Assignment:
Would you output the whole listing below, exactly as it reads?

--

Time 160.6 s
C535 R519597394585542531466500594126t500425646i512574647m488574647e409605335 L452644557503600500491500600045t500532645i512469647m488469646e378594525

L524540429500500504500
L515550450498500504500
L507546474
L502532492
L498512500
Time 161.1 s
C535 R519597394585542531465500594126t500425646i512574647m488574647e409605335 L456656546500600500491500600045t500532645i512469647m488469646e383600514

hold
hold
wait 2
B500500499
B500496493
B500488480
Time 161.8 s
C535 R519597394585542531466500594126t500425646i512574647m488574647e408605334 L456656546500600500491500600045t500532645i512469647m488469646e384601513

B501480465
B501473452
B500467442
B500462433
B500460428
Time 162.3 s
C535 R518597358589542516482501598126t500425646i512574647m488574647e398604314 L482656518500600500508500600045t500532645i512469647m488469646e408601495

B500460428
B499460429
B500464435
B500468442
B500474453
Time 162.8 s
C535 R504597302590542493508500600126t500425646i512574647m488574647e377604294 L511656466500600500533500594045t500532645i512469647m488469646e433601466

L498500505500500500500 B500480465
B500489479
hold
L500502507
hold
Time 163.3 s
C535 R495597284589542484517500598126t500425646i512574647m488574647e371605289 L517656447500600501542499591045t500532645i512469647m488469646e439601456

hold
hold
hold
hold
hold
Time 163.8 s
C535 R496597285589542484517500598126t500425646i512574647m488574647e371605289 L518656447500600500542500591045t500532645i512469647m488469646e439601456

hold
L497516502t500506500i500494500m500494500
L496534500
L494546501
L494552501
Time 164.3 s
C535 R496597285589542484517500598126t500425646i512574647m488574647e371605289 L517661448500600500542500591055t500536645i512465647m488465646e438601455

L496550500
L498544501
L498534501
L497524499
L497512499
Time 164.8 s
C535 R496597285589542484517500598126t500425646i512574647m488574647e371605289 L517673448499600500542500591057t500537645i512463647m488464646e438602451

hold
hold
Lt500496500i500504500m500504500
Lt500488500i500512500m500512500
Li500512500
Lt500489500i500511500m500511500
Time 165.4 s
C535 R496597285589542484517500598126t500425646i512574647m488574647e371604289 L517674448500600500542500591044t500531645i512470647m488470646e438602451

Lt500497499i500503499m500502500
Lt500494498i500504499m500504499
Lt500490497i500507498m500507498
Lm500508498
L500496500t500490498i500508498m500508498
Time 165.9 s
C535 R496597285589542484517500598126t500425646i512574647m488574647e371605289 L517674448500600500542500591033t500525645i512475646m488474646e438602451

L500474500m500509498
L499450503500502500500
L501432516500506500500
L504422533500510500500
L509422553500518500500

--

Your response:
Time 160.6 s
C535 R519597394585542531466500594126t500425646i512574647m488574647e409605335 L452644557503600500491500600045t500532645i512469647m488469646e378594525

L524540429500500504500
L515550450498500504500
L507546474
L502532492
L498512500
Time 161.1 s
C535 R519597394585542531465500594126t500425646i512574647m488574647e409605335 L456656546500600500491500600045t500532645i512469647m488469646e383600514

hold
hold
wait 2
B500500499
B500496493
B500488480
Time 161.8 s
C535 R519597394585542531466500594126t500425646i512574647m488574647e408605334 L456656546500600500491500600045t500532645i512469647m488469646e384601513

B501480465
B501473452
B500467442
B500462433
B500460428
Time 162.3 s
C535 R518597358589542516482501598126t500425646i512574647m488574647e398604314 L482656518500600500508500600045t500532645i512469647m488469646e408601495

B500460428
B499460429
B500464435
B500468442
B500474453
Time 162.8 s
C535 R504597302590542493508500600126t500425646i512574647m488574647e377604294 L511656466500600500533500594045t500532645i512469647m488469646e433601466

L498500505500500500500 B500480465
B500489479
hold
L500502507
hold
Time 163.3 s
C535 R495597284589542484517500598126t500425646i512574647m488574647e371605289 L517656447500600501542499591045t500532645i512469647m488469646e439601456

hold
hold
hold
hold
hold
Time 163.8 s
C535 R496597285589542484517500598126t500425646i512574647m488574647e371605289 L518656447500600500542500591045t500532645i512469647m488469646e439601456

hold
L497516502t500506500i500494500m500494500
L496534500
L494546501
L494552501
Time 164.3 s
C535 R496597285589542484517500598126t500425646i512574647m488574647e371605289 L517661448500600500542500591055t500536645i512465647m488465646e438601455

L496550500
L498544501
L498534501
L497524499
L497512499
Time 164.8 s
C535 R496597285589542484517500598126t500425646i512574647m488574647e371605289 L517673448499600500542500591057t500537645i512463647m488464646e438602451

hold
hold
Lt500496500i500504500m500504500
Lt500488500i500512500m500512500
Li500512500
Lt500489500i500511500m500511500
Time 165.4 s
C535 R496597285589542484517500598126t500425646i512574647m488574647e371604289 L517674448500600500542500591044t500531645i512470647m488470646e438602451

Lt500497499i500503499m500502500
Lt500494498i500504499m500504499
Lt500490497i500507498m500507498
Lm500508498
L500496500t500490498i500508498m500508498
Time 165.9 s
C535 R496597285589542484517500598126t500425646i512574647m488574647e371605289 L517674448500600500542500591033t500525645i512475646m488474646e438602451

L500474500m500509498
L499450503500502500500
L501432516500506500500
L504422533500510500500
L509422553500518500500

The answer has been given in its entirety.